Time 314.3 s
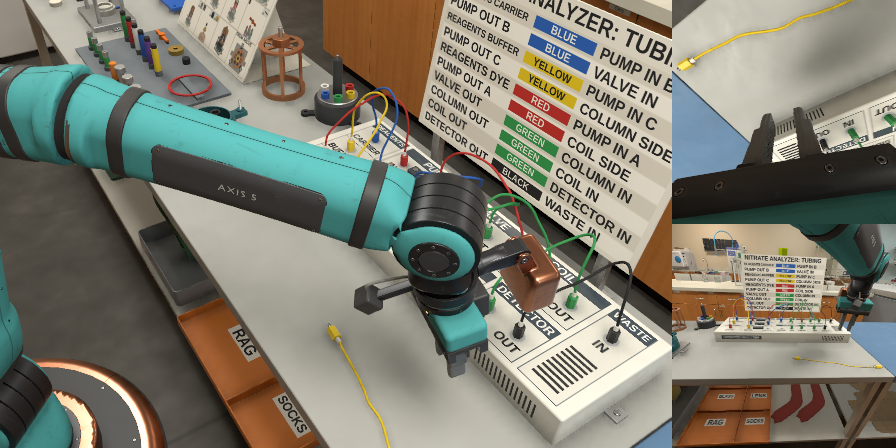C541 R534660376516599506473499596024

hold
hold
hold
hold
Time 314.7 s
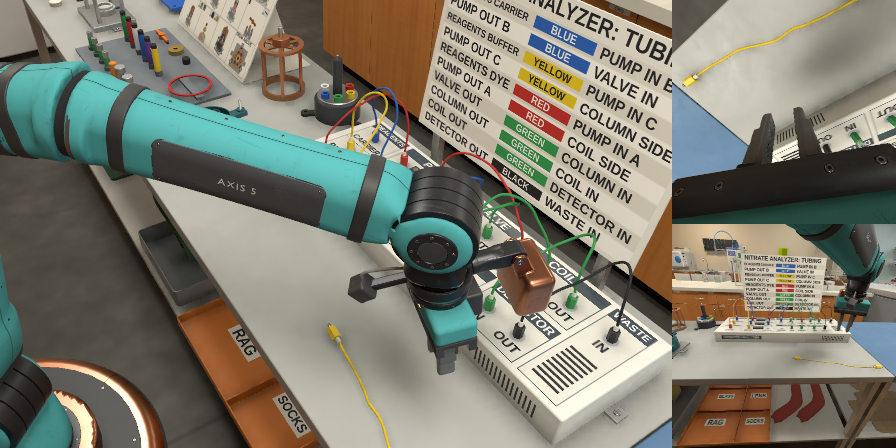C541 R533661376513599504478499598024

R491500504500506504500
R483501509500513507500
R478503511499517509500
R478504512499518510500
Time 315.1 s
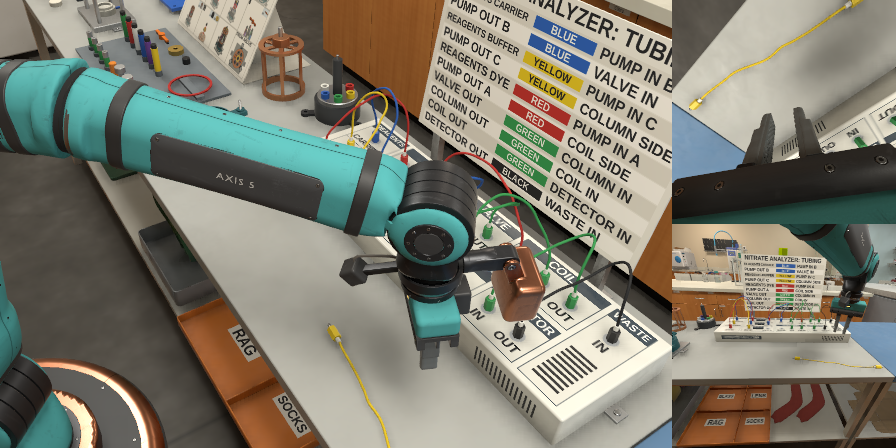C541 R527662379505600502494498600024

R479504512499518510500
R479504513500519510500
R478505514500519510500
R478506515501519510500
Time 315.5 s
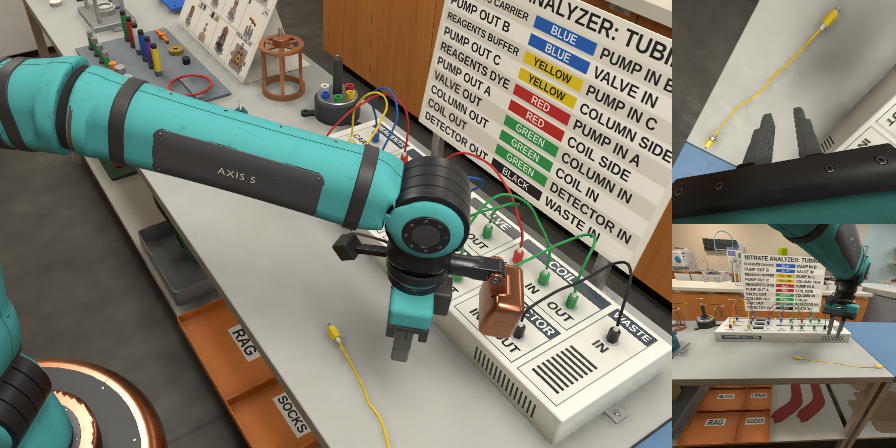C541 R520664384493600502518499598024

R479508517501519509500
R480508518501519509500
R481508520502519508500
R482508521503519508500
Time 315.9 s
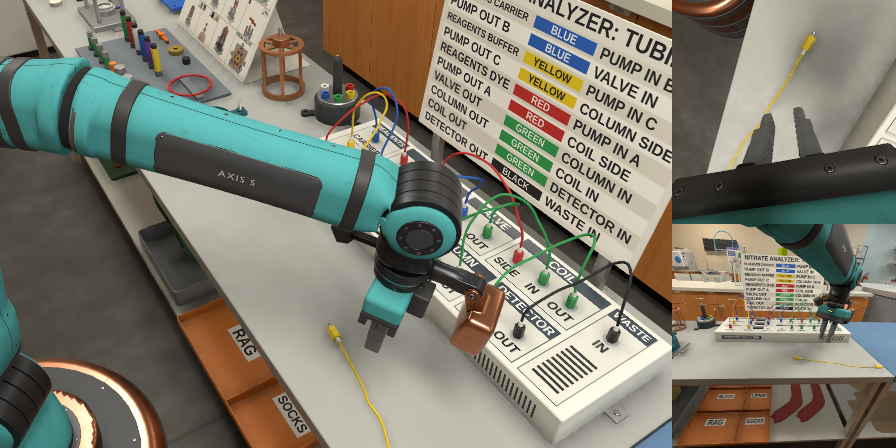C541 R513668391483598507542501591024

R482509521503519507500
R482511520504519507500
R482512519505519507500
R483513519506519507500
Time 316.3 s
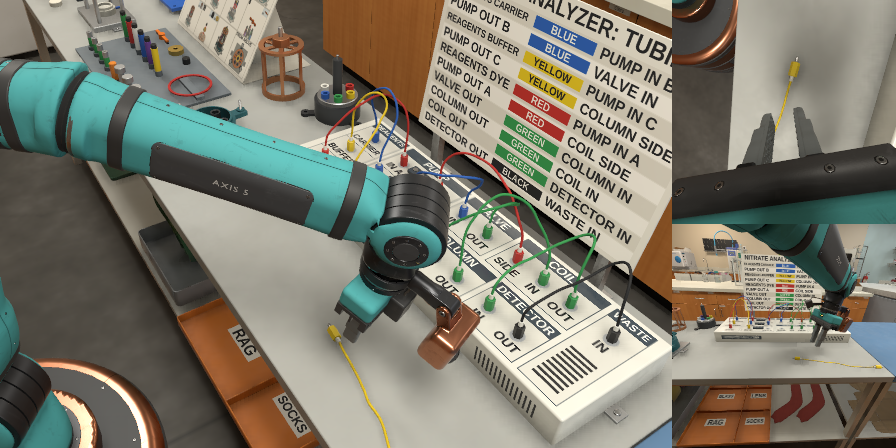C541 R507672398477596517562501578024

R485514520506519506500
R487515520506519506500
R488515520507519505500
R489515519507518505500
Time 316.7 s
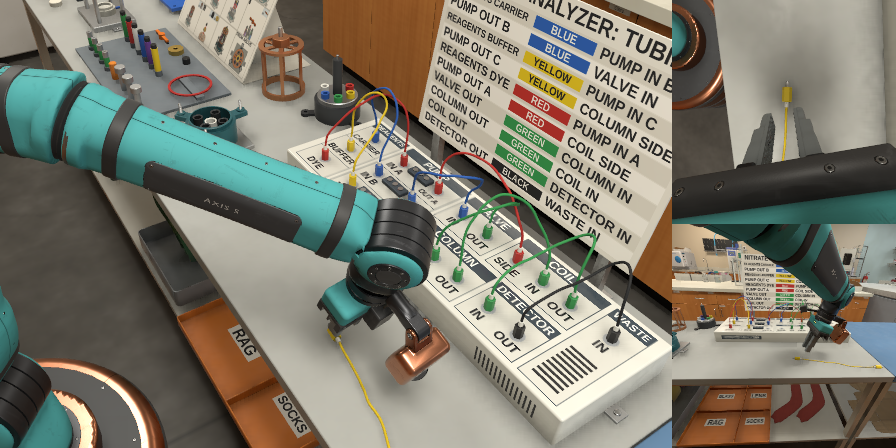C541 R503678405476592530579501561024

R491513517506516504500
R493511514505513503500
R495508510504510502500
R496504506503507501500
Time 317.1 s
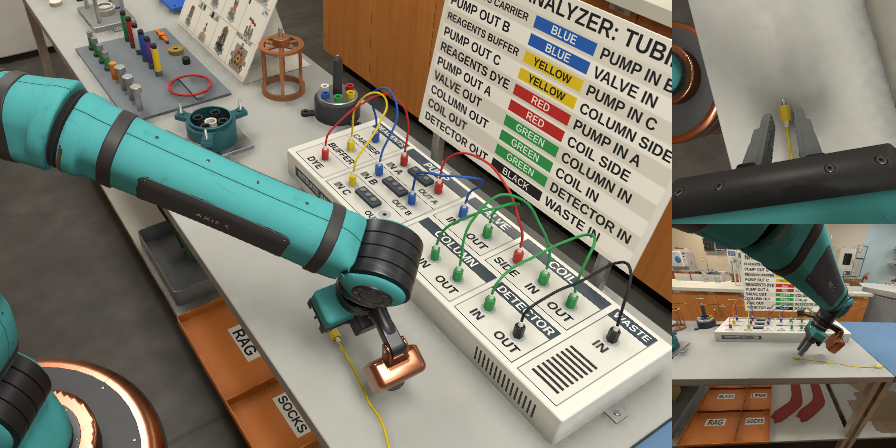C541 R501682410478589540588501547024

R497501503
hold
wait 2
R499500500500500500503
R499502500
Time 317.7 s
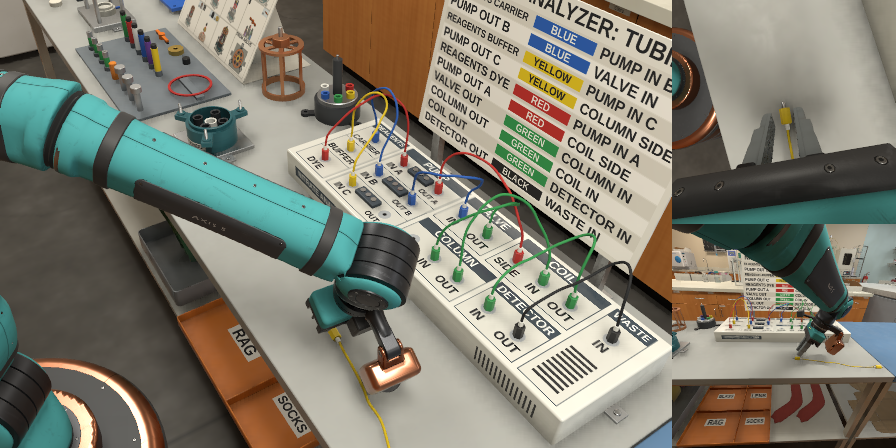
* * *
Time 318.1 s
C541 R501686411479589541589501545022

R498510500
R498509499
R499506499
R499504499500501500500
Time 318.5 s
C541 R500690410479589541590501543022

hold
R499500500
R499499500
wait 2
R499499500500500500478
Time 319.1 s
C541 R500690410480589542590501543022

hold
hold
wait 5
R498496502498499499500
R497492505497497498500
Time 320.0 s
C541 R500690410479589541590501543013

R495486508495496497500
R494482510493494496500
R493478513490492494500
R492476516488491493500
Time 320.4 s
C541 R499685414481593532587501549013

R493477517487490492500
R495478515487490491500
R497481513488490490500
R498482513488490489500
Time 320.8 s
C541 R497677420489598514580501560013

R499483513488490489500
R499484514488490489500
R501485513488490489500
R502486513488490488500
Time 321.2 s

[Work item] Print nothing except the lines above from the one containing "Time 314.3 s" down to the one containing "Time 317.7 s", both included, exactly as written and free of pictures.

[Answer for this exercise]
Time 314.3 s
C541 R534660376516599506473499596024

hold
hold
hold
hold
Time 314.7 s
C541 R533661376513599504478499598024

R491500504500506504500
R483501509500513507500
R478503511499517509500
R478504512499518510500
Time 315.1 s
C541 R527662379505600502494498600024

R479504512499518510500
R479504513500519510500
R478505514500519510500
R478506515501519510500
Time 315.5 s
C541 R520664384493600502518499598024

R479508517501519509500
R480508518501519509500
R481508520502519508500
R482508521503519508500
Time 315.9 s
C541 R513668391483598507542501591024

R482509521503519507500
R482511520504519507500
R482512519505519507500
R483513519506519507500
Time 316.3 s
C541 R507672398477596517562501578024

R485514520506519506500
R487515520506519506500
R488515520507519505500
R489515519507518505500
Time 316.7 s
C541 R503678405476592530579501561024

R491513517506516504500
R493511514505513503500
R495508510504510502500
R496504506503507501500
Time 317.1 s
C541 R501682410478589540588501547024

R497501503
hold
wait 2
R499500500500500500503
R499502500
Time 317.7 s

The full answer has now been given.